Un par de sillas antiguas estaban en el recibidor de la entrada, y detrás de ellas un largo y viejo espejo hacían que el angosto lugar se viera más amplio. Pasa siéntate, le dijo ella mientras él observaba todo a su alrededor. Era la primera vez que entraba a su casa. Ella se sentó luego que él lo hiciera, pero al sentir que estaban muy distantes jaló su silla sin levantarse hasta quedar a pocos centímetros de él. A esa distancia Adrián podía sentir su aliento de menta rozándole los labios.

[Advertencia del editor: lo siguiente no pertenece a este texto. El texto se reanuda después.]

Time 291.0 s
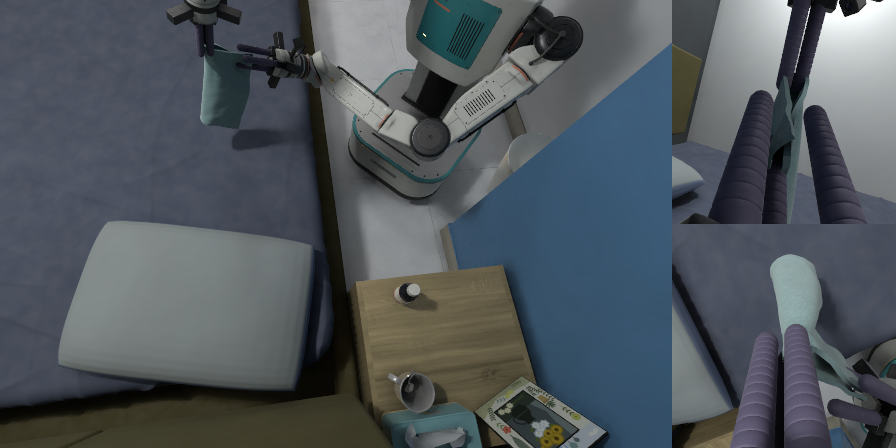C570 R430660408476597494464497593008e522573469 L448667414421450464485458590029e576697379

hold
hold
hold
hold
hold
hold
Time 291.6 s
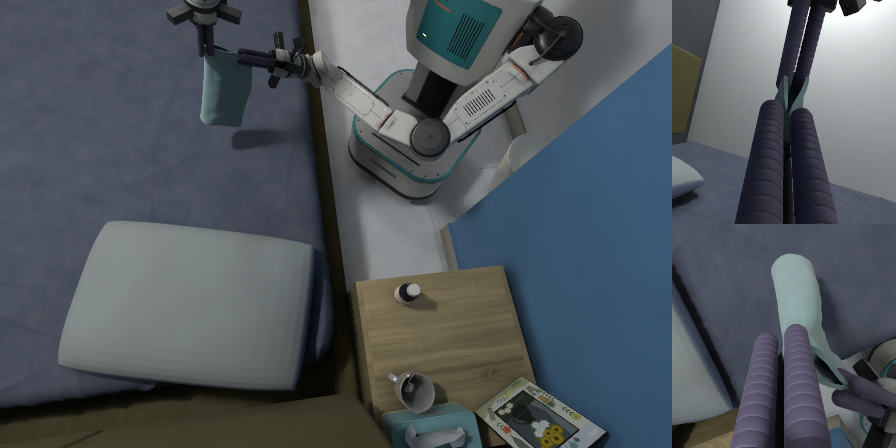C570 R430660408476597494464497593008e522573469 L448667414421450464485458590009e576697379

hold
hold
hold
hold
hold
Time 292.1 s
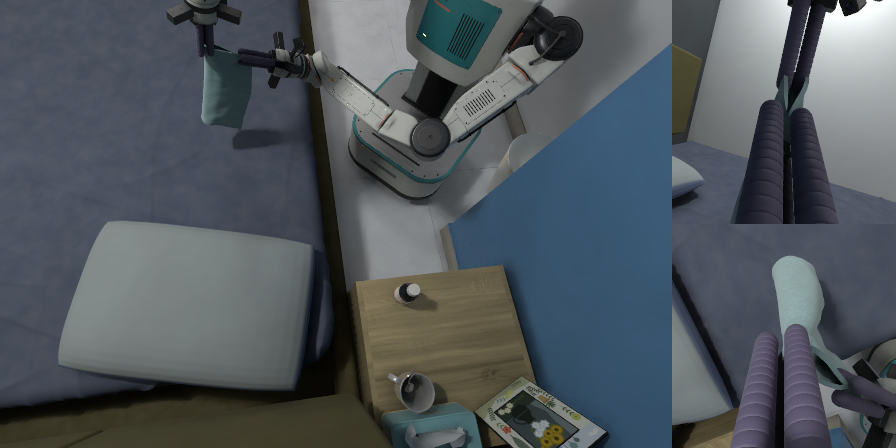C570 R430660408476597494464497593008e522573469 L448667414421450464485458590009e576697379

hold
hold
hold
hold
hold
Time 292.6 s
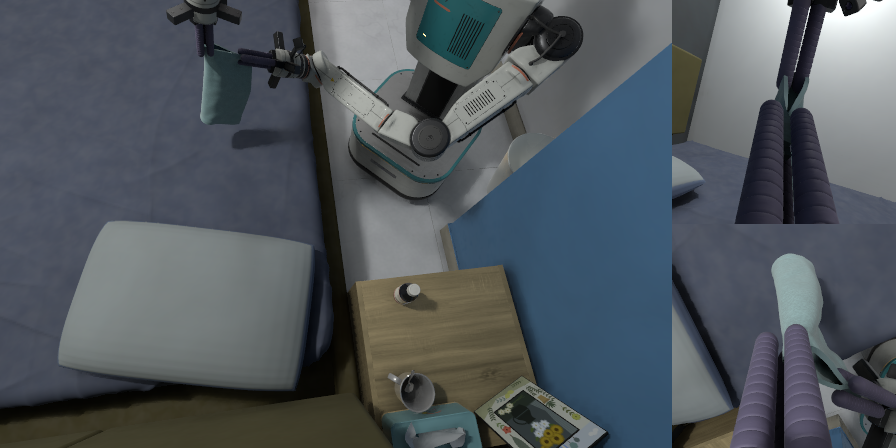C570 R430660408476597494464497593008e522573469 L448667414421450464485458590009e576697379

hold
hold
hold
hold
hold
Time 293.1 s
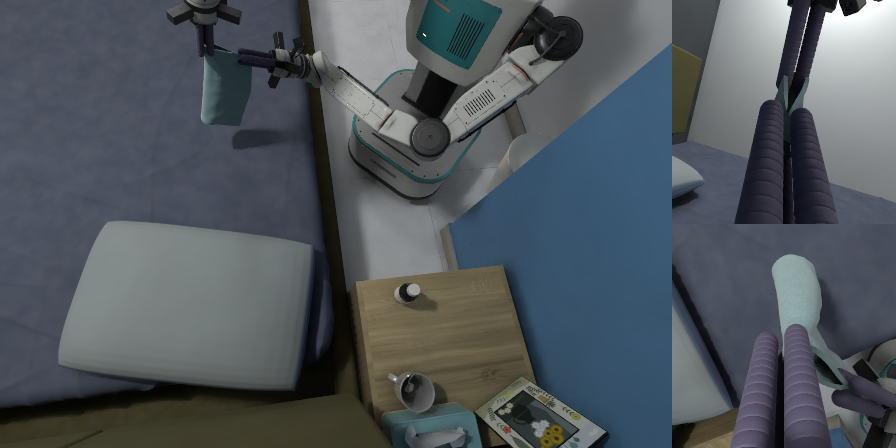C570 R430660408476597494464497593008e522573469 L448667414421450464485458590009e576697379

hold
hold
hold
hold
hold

Estuvieron un rato conversando sobre sus vidas. Él le contó de sus estudios y sus planes de trabajar en la ciudad y ella le comentó las vivencias de su último año de escuela. En un momento de la charla se acercaron tanto que sus narices casi se tocaron. Un ligero escalofrío recorrió el cuerpo de Adrián. El deseo de besarla le inundó la mente. Él miró sus ojos y respiró casi suspirando, miró sus labios, exploró cada detalle de su rostro adolescente y volvió a respirar con un suspiro que le nubló la razón. Ella lo tomó de la mano y él le acarició el rostro. Sus cuerpos se inclinaron hasta que sus narices se rozaron nuevamente. Él cerró los ojos y buscó sus labios. Ella se dejó encontrar. En ese momento un beso tímido empezó a nacer. Los labios se iban explorando poco a poco, buscando descubrir el sabor de hasta su más recóndito rincón. La timidez inicial del beso pronto fue desapareciendo y en su lugar empezó a surgir uno con febril frenesí. Sus labios se movían en una armoniosa y frenética danza que los hacía volar al paraíso de los amores eternos. En un momento él se separó de ella sólo para mirarla y asegurarse de que no estaba soñando y nuevamente la volvió a besar con la misma pasión.

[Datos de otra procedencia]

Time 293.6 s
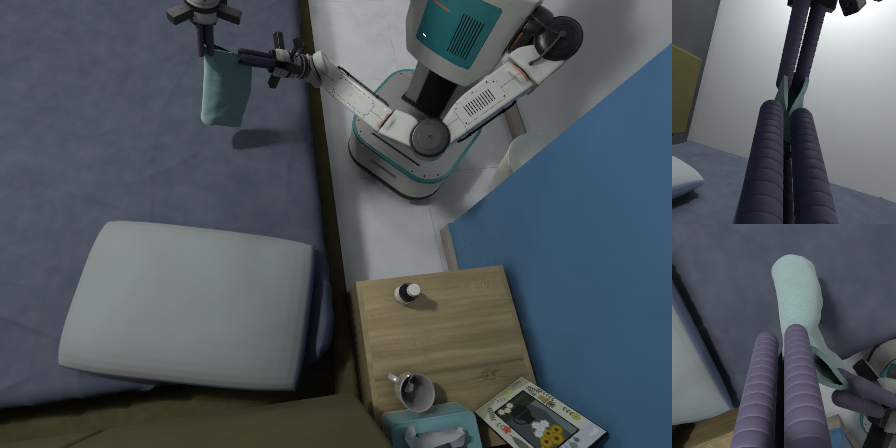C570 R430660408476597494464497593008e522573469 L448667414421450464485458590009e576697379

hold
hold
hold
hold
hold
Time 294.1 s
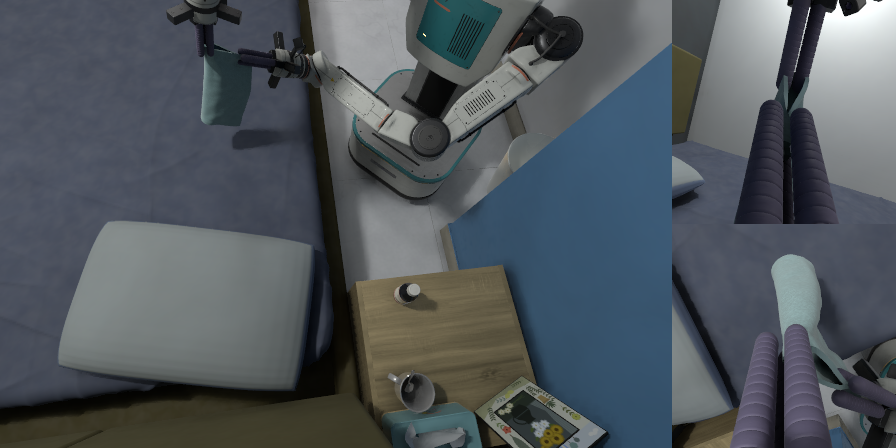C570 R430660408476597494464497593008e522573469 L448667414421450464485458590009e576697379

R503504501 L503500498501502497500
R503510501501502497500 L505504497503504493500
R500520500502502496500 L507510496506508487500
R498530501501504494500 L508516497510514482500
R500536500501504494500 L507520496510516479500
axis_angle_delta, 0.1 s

De la tarde sólo quedaba un tenue rastro, la noche empezaba a gobernar. Un silbido muy cercano se escuchó de pronto. El tren había llegado y ya no había tiempo para más. Adrián debía partir.
Es hora de irme, le dijo él sin dejar de besarla. Pero ella hizo como que no lo oyó. Puso sus brazos alrededor de su cuello y se aferró a él con delicada firmeza. Adrián volvió a repetir entre besos que tenía que irse, que el tren lo iba a dejar. Ella lo quiso retener pero finalmente cedió, sabía que tenía que dejarlo ir. Sabía también que quizás ya no lo volvería a ver más. Él ya no tendría motivo para regresar al pueblo pues su padre se iría en pocos días y ya no tendría más familia que visitar por esos lares. Ella también tendría que partir. Su familia se mudaría en pocas semanas a la capital. Su padre había conseguido un nuevo trabajo y ella quería estudiar la universidad allá. Sus caminos se habían bifurcado justo en el momento en que habían decidido dejar brotar ese amor que habían tenido guardado tanto tiempo. Adrián la miró por última vez con esa expresión de amor y ternura que se mezclaba con la tristeza de tener que dejar al amor de su vida. Le acarició las mejillas y le dio un beso final cerrando los ojos y tratando de preservar en su memoria ese momento, ese sentimiento, tratando de grabarse la textura de sus labios y el olor de su piel. El tren volvió a sonar su silbato. Adrián cogió su mochila y caminó hacia la puerta tomado de su mano. Te escribiré, le dijo, antes de soltarla y decirle adiós. Adrián avanzó presuroso hacia la estación que estaba a pocos metros de la casa. Mientras subía al vagón no dejaba de mirarla. Ella estaba allí en su puerta, mirándolo con esos ojos de ternura y despedida. El sol ya se había zambullido en el horizonte dejando una estela color rojo encendido en el cielo, como si el fuego de ese amor hubiera escapado hasta el firmamento tiñendo las nubes de intensidad. Los rieles empezaron a crujir y el tren empezó a alejarse. Adrián no despegó ni un segundo su vista de ella. Mayra le decía algo con los labios, pero él no pudo entender y sólo levantó la mano para decir adiós. El tren se fue alejando de la ciudad. Una pequeña silueta parada frente a una fachada amarilla fue lo último que vio de ella antes de que el tren volviera a perderse nuevamente en el desierto de dunas y estribaciones.